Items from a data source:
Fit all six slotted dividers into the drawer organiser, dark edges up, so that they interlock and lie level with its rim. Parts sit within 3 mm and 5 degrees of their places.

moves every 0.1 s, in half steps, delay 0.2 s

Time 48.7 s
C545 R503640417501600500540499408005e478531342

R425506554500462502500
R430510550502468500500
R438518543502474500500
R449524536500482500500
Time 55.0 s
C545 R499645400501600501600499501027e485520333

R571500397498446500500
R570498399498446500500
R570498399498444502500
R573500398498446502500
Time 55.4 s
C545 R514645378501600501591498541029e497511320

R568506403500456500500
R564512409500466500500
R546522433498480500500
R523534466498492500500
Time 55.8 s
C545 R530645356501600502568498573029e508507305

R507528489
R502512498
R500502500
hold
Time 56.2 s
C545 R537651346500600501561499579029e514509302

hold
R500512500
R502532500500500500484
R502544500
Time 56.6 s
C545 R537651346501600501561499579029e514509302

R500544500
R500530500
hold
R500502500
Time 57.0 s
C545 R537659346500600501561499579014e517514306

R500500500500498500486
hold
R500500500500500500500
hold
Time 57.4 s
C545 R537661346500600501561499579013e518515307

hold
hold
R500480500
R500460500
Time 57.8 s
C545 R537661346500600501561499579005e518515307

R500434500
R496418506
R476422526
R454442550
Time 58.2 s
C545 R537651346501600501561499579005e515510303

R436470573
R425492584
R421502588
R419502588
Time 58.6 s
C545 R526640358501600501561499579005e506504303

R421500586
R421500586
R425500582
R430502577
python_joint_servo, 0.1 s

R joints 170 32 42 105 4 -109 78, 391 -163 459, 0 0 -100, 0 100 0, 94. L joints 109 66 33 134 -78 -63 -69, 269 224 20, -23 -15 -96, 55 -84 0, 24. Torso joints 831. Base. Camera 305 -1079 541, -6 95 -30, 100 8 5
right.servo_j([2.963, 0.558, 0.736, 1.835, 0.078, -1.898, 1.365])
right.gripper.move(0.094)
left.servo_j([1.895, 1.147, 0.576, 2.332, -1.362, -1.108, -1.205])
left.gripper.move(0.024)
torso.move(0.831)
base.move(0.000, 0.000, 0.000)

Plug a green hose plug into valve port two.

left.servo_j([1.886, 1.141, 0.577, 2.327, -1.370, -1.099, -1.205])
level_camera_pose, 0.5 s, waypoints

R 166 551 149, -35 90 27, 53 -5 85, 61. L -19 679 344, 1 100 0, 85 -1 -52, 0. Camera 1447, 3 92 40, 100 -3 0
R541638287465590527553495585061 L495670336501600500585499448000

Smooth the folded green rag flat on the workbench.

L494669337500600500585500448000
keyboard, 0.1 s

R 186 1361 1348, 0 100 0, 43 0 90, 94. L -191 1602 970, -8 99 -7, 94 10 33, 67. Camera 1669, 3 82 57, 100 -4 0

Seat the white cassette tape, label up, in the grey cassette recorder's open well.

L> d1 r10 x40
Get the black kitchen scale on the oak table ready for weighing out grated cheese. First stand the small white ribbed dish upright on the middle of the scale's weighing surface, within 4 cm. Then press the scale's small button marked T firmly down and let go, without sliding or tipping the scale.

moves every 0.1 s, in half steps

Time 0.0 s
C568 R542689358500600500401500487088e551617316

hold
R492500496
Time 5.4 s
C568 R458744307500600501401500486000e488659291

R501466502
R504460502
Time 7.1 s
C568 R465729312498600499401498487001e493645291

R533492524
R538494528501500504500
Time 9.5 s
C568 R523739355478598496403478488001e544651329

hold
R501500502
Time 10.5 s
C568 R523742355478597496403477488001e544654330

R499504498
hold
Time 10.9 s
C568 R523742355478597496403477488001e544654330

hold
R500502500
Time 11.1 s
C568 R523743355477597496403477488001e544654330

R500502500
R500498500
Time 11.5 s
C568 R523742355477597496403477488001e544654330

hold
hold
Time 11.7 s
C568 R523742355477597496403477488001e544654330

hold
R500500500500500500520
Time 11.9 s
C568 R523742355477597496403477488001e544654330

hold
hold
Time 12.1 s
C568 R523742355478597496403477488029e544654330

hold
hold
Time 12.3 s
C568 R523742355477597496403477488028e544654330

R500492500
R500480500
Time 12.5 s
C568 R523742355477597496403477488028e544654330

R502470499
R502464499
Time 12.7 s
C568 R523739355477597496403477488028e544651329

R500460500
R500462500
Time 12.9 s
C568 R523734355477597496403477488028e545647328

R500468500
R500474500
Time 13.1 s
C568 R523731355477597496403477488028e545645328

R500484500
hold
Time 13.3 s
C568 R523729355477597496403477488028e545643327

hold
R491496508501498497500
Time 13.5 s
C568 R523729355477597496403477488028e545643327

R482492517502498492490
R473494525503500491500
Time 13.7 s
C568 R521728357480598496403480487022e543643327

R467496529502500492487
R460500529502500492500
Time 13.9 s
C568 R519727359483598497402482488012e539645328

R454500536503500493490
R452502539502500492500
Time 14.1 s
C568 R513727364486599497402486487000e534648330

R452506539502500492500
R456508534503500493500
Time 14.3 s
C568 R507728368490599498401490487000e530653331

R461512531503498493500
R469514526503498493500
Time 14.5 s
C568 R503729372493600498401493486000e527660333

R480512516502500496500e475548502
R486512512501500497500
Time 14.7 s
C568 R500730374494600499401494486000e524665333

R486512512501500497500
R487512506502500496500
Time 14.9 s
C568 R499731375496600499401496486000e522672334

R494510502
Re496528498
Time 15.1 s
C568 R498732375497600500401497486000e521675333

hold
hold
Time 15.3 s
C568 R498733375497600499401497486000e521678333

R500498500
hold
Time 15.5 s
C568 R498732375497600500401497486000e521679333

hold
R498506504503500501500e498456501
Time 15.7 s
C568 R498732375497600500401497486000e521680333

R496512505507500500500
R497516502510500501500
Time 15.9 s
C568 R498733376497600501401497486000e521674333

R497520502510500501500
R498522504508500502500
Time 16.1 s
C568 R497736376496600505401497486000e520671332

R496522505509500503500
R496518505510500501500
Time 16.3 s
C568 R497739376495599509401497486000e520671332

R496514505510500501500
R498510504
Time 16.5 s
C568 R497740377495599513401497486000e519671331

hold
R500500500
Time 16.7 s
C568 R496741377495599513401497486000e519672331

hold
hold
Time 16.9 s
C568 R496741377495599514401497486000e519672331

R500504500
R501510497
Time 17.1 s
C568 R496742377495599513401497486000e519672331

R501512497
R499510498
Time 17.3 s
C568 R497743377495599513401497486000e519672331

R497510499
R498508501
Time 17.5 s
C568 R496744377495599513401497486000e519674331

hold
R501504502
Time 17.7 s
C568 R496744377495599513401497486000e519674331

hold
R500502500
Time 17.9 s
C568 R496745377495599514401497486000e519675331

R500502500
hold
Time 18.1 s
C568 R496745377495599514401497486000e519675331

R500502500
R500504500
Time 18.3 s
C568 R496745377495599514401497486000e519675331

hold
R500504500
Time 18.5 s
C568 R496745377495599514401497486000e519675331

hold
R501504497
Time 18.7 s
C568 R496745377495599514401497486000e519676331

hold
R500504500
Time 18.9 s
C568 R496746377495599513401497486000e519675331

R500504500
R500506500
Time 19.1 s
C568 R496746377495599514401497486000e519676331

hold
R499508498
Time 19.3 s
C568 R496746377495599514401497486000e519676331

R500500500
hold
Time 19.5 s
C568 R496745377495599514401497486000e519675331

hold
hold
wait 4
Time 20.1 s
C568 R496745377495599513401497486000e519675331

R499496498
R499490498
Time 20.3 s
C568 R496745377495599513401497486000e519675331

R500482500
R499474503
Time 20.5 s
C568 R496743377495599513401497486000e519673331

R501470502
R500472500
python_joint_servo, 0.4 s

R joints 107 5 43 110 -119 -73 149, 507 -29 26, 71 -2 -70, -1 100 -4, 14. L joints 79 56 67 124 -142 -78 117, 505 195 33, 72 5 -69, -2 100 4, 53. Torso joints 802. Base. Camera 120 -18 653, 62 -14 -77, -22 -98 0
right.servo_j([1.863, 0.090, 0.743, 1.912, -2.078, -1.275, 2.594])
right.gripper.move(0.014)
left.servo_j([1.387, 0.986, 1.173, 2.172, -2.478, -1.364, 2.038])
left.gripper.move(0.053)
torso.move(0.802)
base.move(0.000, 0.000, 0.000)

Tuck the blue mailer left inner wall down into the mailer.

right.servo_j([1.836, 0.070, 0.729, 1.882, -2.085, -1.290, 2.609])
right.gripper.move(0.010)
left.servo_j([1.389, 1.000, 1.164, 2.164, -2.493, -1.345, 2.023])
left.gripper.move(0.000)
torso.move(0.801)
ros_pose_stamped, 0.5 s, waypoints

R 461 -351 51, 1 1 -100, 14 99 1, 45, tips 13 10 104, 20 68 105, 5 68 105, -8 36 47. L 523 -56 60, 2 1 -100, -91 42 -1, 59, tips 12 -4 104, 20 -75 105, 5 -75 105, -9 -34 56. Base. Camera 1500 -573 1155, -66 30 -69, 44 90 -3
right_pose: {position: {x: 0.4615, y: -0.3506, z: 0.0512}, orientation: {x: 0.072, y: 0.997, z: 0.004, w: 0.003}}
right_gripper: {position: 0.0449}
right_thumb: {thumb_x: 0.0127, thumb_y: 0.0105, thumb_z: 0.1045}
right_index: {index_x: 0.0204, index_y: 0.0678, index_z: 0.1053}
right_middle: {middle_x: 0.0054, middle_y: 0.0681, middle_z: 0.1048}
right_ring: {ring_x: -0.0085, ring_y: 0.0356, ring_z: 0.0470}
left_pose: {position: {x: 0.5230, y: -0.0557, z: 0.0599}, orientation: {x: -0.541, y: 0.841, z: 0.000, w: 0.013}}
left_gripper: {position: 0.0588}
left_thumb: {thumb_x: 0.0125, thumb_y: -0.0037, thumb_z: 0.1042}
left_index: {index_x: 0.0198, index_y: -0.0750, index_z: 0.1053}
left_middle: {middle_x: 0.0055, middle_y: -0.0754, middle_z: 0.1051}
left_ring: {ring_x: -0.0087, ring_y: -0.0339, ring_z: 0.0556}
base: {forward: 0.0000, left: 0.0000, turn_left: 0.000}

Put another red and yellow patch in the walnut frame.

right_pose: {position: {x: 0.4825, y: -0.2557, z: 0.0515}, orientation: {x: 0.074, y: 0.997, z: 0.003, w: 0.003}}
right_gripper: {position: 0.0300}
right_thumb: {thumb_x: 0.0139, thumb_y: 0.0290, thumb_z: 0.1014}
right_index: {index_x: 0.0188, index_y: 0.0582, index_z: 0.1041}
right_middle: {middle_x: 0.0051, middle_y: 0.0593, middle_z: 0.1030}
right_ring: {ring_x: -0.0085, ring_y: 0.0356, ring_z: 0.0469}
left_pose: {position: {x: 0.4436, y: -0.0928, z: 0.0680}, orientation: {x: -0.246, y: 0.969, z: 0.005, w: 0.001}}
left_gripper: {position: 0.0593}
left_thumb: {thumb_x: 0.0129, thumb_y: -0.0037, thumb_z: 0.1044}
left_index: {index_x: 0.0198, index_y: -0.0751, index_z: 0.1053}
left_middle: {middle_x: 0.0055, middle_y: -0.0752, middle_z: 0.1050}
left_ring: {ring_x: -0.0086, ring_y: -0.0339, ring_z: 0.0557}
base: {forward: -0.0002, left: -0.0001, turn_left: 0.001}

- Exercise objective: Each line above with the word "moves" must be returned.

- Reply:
moves every 0.1 s, in half steps, delay 0.2 s
moves every 0.1 s, in half steps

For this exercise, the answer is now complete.